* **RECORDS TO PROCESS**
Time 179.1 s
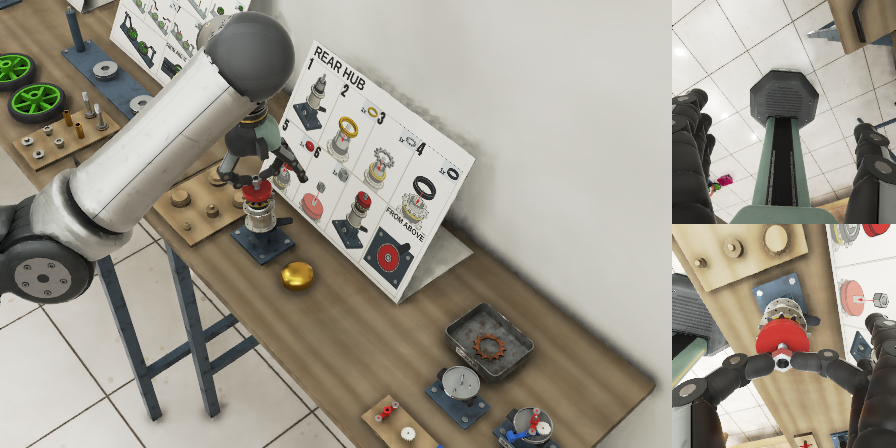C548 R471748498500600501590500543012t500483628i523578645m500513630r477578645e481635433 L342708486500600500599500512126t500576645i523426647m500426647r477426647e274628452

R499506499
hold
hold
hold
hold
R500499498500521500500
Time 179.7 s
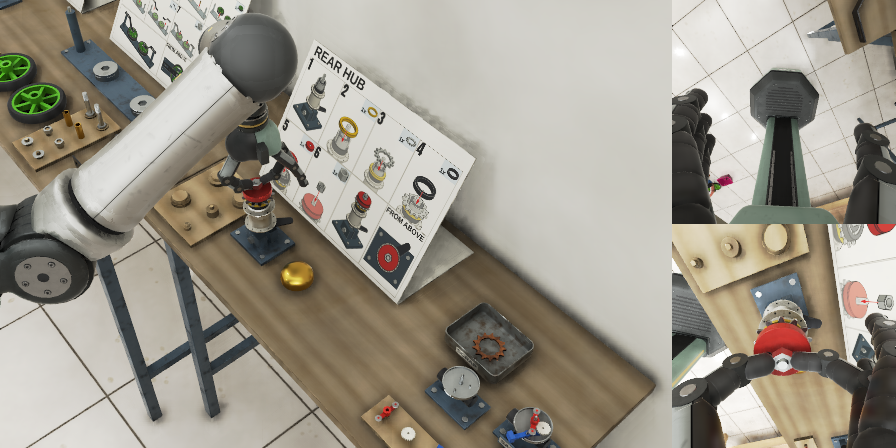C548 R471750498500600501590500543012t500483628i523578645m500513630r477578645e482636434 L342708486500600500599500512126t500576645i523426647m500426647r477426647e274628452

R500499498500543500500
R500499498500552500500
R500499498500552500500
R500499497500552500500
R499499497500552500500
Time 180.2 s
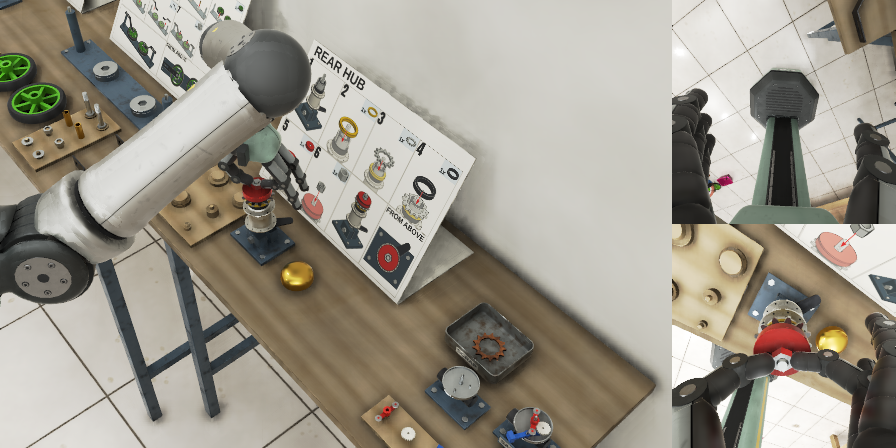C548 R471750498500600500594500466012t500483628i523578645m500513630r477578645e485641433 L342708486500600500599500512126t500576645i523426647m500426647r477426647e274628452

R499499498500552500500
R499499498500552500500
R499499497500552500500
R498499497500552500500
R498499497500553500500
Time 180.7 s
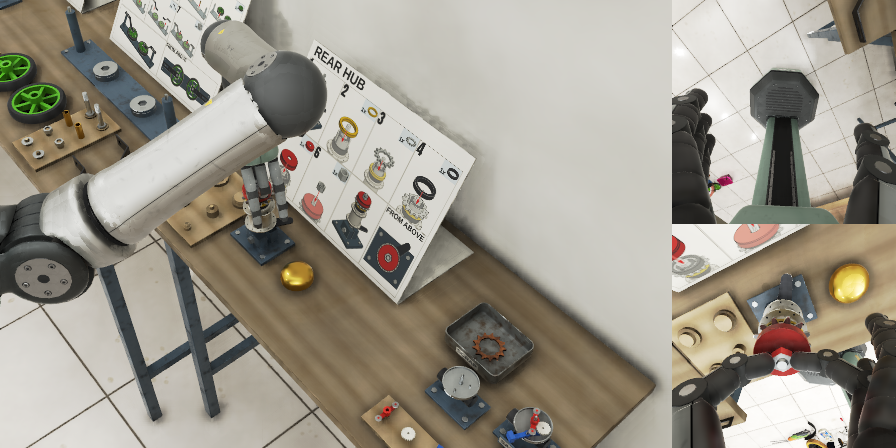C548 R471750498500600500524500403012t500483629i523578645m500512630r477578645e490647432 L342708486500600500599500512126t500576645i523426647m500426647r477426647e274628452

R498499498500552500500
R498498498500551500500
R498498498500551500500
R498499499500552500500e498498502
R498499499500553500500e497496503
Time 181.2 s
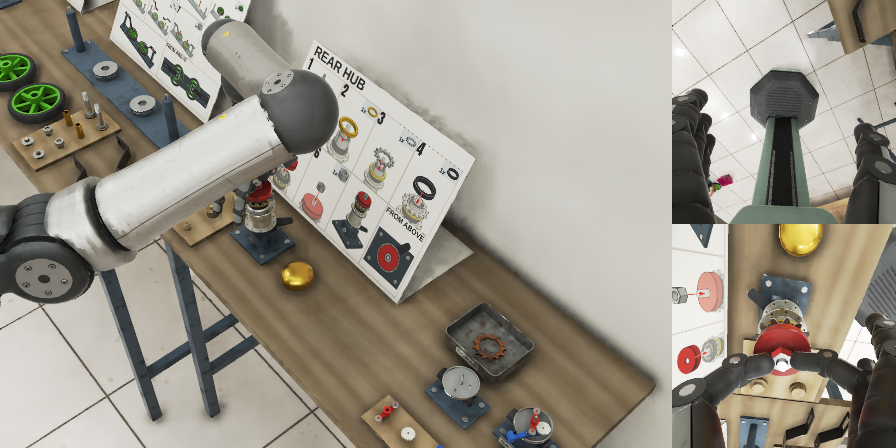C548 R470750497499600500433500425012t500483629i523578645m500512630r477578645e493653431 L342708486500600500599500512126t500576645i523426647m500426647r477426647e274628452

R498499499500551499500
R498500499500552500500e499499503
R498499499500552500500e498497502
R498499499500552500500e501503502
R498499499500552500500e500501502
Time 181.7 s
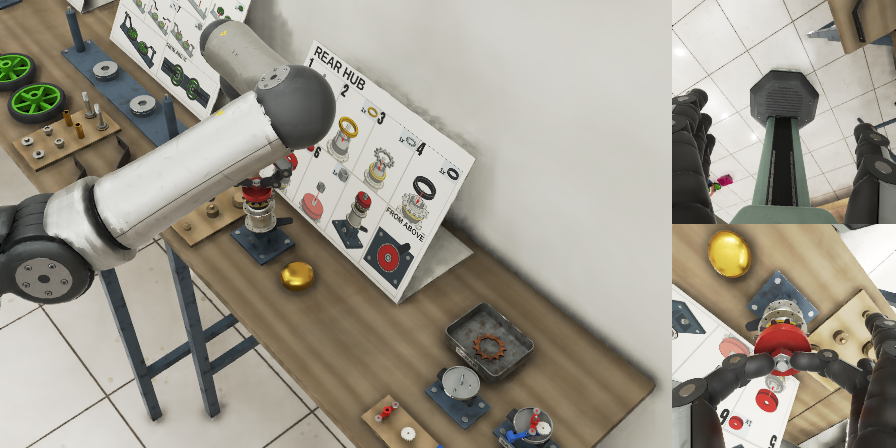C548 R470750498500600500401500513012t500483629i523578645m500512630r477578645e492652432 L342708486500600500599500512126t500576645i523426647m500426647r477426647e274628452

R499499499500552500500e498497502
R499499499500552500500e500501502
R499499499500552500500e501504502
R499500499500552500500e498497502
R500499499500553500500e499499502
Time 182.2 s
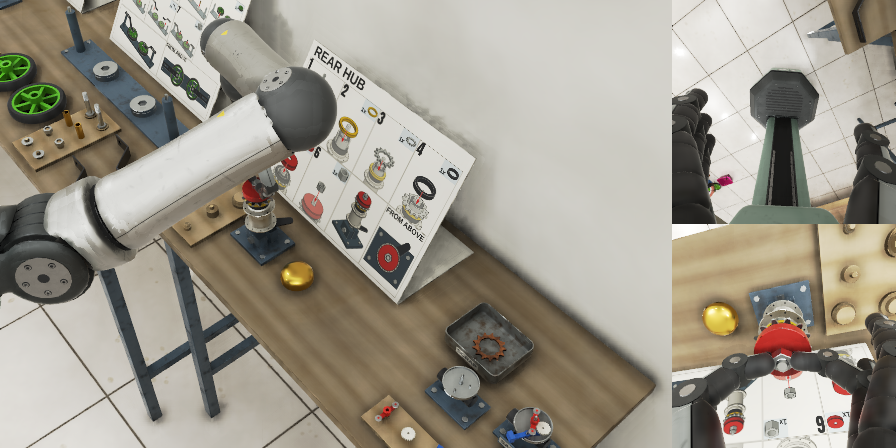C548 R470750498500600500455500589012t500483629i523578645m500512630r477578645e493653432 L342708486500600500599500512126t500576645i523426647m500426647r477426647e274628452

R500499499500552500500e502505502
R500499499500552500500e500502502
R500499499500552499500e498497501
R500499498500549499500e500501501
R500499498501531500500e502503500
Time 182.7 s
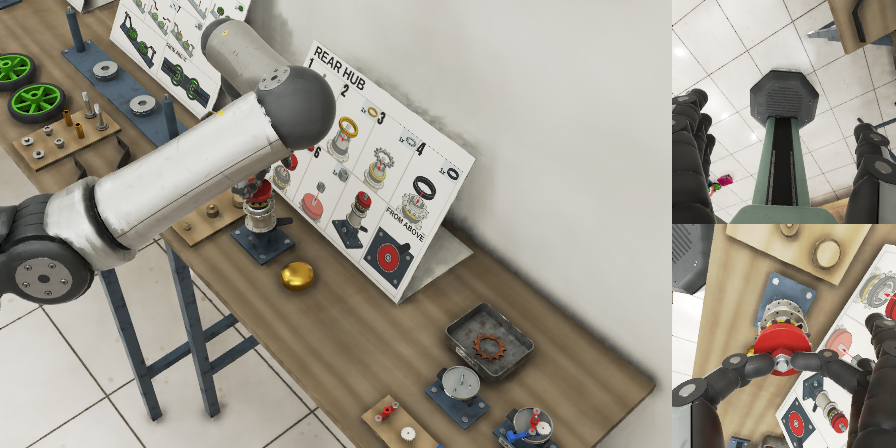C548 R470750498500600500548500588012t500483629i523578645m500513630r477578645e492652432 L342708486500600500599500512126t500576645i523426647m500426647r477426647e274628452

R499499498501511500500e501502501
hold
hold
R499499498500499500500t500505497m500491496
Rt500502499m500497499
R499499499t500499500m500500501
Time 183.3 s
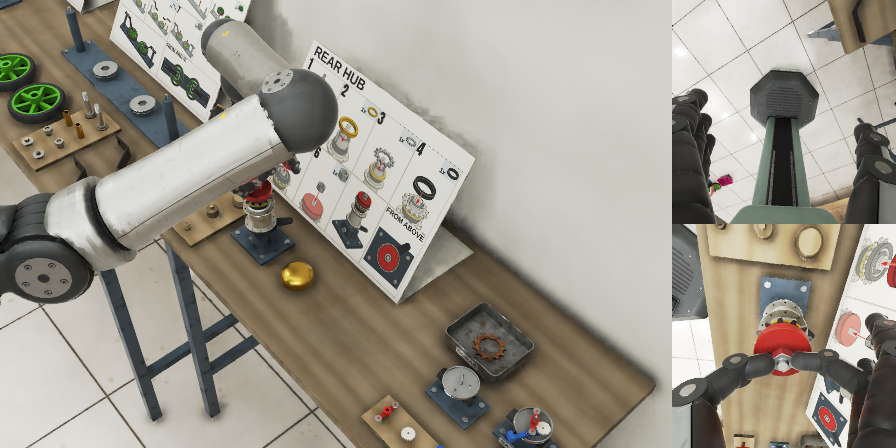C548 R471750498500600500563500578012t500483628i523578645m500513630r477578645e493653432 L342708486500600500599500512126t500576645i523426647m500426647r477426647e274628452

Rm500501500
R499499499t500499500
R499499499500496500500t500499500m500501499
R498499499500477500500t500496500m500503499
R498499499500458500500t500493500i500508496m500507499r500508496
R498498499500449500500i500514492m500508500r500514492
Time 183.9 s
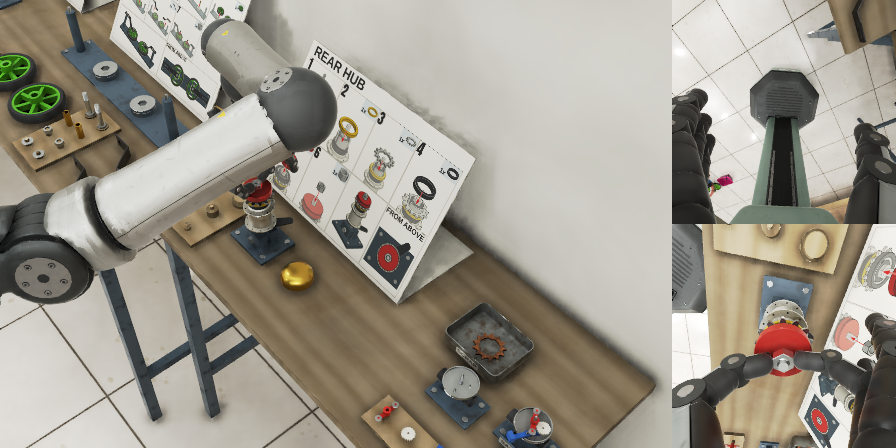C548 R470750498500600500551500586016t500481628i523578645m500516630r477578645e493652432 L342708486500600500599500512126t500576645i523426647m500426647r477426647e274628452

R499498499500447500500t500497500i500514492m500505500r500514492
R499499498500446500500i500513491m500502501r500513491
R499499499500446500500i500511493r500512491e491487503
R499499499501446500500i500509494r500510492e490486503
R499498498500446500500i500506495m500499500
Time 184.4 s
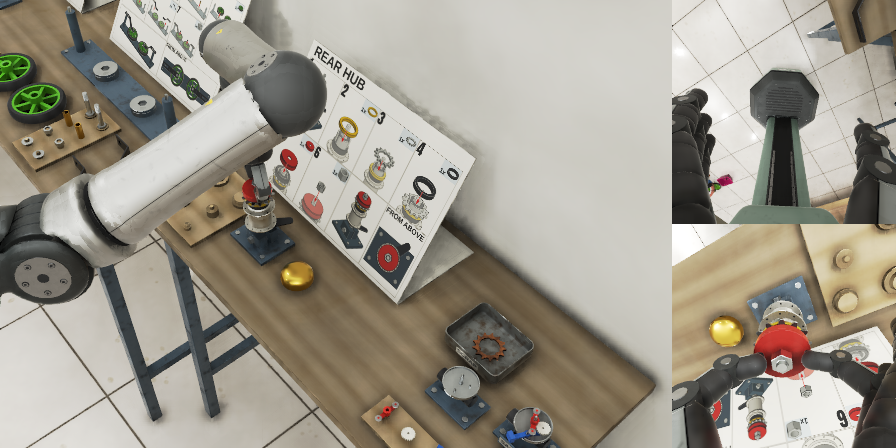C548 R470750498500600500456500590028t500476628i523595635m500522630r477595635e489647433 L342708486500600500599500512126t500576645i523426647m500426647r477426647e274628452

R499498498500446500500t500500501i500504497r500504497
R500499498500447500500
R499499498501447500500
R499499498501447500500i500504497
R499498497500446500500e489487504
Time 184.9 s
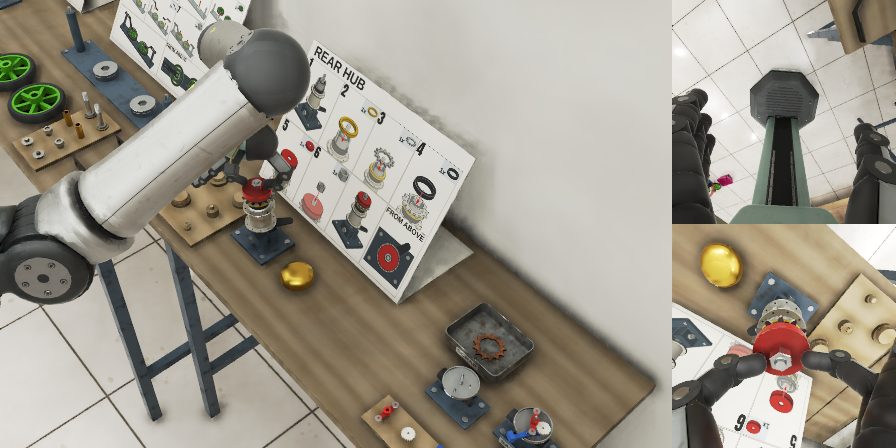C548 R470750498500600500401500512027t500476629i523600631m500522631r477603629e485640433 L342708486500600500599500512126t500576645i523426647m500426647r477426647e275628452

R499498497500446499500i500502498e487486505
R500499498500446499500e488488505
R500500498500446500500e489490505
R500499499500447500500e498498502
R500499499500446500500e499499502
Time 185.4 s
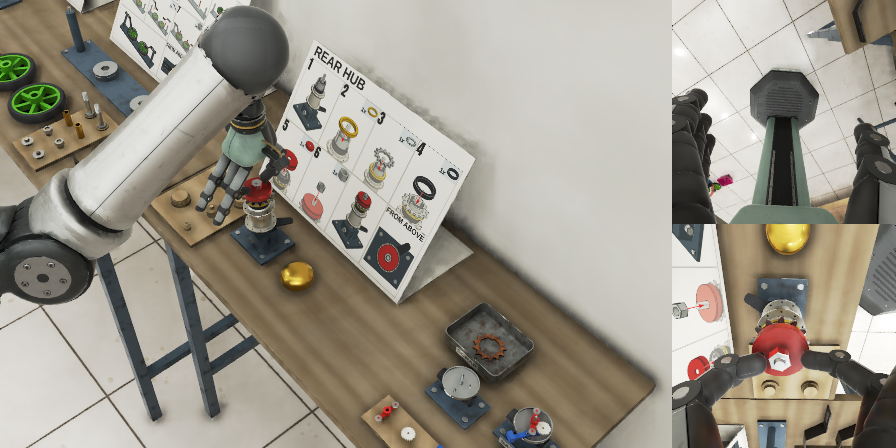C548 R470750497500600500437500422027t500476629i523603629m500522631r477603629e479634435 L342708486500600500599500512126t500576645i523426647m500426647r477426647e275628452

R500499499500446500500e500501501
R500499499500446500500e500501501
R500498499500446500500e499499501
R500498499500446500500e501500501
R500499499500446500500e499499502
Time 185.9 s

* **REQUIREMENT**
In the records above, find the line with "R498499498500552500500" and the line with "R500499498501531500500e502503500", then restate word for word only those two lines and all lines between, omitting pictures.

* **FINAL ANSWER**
R498499498500552500500
R498498498500551500500
R498498498500551500500
R498499499500552500500e498498502
R498499499500553500500e497496503
Time 181.2 s
C548 R470750497499600500433500425012t500483629i523578645m500512630r477578645e493653431 L342708486500600500599500512126t500576645i523426647m500426647r477426647e274628452

R498499499500551499500
R498500499500552500500e499499503
R498499499500552500500e498497502
R498499499500552500500e501503502
R498499499500552500500e500501502
Time 181.7 s
C548 R470750498500600500401500513012t500483629i523578645m500512630r477578645e492652432 L342708486500600500599500512126t500576645i523426647m500426647r477426647e274628452

R499499499500552500500e498497502
R499499499500552500500e500501502
R499499499500552500500e501504502
R499500499500552500500e498497502
R500499499500553500500e499499502
Time 182.2 s
C548 R470750498500600500455500589012t500483629i523578645m500512630r477578645e493653432 L342708486500600500599500512126t500576645i523426647m500426647r477426647e274628452

R500499499500552500500e502505502
R500499499500552500500e500502502
R500499499500552499500e498497501
R500499498500549499500e500501501
R500499498501531500500e502503500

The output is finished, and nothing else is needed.